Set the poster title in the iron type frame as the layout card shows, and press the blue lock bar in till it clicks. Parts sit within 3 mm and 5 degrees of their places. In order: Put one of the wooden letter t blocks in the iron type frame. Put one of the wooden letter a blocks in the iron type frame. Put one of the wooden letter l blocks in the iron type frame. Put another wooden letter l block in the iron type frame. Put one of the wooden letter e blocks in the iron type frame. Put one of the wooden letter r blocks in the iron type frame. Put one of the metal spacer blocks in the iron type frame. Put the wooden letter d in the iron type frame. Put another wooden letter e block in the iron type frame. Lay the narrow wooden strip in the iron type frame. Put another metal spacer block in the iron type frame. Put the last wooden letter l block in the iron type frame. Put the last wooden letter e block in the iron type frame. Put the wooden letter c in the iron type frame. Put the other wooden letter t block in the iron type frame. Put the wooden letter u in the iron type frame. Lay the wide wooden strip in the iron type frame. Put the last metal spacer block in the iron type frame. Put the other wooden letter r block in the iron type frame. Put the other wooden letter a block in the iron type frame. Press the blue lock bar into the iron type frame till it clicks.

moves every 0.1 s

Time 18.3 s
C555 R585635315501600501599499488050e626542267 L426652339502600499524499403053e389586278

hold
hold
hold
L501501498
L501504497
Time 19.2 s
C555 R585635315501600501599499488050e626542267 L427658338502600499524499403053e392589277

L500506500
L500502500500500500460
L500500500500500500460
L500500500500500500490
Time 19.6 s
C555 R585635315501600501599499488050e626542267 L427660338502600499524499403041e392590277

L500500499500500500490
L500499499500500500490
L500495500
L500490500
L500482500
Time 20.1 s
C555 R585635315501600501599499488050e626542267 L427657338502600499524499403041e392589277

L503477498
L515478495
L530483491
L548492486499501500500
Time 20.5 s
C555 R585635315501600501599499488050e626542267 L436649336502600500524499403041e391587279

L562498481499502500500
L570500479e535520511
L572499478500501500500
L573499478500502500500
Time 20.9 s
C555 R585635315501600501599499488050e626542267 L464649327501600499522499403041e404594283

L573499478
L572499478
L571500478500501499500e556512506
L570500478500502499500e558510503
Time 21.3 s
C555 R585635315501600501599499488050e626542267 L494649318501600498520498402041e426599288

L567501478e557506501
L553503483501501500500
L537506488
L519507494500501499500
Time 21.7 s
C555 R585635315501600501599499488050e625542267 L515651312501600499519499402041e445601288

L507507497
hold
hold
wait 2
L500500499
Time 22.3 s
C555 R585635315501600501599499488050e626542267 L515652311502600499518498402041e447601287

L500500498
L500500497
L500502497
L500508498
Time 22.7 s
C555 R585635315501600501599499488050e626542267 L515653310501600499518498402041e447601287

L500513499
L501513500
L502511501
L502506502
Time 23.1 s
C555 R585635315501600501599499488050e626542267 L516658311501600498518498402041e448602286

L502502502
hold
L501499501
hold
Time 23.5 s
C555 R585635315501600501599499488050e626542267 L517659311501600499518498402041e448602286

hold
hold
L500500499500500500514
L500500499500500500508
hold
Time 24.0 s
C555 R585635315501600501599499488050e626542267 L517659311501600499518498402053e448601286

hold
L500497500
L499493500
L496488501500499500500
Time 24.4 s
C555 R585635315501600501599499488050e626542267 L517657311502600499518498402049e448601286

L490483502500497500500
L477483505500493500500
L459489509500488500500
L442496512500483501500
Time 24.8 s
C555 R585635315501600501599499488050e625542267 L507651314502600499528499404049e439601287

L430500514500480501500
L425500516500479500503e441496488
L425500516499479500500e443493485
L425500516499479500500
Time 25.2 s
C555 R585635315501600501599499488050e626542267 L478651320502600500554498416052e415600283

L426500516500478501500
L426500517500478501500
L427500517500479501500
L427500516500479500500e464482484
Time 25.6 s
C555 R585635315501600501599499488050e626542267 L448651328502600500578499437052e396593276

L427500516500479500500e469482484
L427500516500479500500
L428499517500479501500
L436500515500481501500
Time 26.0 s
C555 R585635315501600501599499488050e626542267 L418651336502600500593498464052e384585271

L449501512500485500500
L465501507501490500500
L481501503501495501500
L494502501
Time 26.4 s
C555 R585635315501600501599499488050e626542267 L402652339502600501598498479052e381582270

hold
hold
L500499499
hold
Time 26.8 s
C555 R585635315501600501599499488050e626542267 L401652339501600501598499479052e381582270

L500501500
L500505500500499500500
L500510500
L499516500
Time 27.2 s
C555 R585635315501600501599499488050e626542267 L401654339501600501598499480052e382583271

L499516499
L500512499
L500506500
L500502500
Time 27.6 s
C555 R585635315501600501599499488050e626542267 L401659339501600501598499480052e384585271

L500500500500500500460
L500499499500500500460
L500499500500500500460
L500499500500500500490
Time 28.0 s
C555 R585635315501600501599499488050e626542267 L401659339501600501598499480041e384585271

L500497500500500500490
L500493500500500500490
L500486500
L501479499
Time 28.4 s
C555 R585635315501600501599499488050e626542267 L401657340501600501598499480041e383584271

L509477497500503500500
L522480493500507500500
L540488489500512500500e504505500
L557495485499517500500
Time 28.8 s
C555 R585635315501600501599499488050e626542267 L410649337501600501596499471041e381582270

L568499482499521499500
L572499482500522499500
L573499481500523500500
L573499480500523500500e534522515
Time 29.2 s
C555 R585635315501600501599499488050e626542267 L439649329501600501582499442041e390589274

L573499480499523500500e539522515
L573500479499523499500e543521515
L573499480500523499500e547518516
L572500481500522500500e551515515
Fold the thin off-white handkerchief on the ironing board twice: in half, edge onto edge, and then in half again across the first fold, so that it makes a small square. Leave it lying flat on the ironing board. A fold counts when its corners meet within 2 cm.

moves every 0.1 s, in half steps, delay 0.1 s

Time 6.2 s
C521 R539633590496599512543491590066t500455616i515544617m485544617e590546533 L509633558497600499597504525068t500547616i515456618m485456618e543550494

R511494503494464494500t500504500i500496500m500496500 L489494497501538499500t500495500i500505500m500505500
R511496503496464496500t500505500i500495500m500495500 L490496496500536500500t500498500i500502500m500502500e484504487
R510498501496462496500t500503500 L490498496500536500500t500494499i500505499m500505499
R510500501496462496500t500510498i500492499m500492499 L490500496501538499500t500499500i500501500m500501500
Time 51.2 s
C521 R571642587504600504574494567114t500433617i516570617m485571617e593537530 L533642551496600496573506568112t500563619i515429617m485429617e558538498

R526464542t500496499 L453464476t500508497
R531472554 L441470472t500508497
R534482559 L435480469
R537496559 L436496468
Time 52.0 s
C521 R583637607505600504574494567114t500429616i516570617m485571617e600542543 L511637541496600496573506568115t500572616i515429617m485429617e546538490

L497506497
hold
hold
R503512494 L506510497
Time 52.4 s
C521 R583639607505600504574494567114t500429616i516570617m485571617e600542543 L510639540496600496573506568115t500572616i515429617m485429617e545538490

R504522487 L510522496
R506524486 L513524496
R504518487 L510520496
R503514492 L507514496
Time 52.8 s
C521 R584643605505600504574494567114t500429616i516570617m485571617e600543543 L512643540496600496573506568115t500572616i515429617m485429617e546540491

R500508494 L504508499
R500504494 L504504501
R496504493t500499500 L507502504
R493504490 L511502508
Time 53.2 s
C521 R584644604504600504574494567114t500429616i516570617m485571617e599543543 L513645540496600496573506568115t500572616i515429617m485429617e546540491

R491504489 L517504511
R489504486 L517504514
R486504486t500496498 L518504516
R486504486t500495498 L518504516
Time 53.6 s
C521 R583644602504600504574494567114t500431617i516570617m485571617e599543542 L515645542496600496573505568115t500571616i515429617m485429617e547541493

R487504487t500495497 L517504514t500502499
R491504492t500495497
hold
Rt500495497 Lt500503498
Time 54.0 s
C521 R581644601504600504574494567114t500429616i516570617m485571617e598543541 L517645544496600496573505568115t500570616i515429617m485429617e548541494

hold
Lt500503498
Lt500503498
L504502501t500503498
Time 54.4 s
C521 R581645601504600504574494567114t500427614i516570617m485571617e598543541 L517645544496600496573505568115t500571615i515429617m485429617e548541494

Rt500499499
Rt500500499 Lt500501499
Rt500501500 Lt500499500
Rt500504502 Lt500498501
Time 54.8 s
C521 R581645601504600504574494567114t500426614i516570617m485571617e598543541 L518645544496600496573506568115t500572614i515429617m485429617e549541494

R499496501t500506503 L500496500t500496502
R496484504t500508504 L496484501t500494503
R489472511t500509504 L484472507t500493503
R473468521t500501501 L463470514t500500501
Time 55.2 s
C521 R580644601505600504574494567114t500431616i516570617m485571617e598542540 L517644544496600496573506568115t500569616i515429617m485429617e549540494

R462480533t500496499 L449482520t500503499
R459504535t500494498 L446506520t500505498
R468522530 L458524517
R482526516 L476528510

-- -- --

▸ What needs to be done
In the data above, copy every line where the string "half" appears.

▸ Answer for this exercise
Fold the thin off-white handkerchief on the ironing board twice: in half, edge onto edge, and then in half again across the first fold, so that it makes a small square. Leave it lying flat on the ironing board. A fold counts when its corners meet within 2 cm.
moves every 0.1 s, in half steps, delay 0.1 s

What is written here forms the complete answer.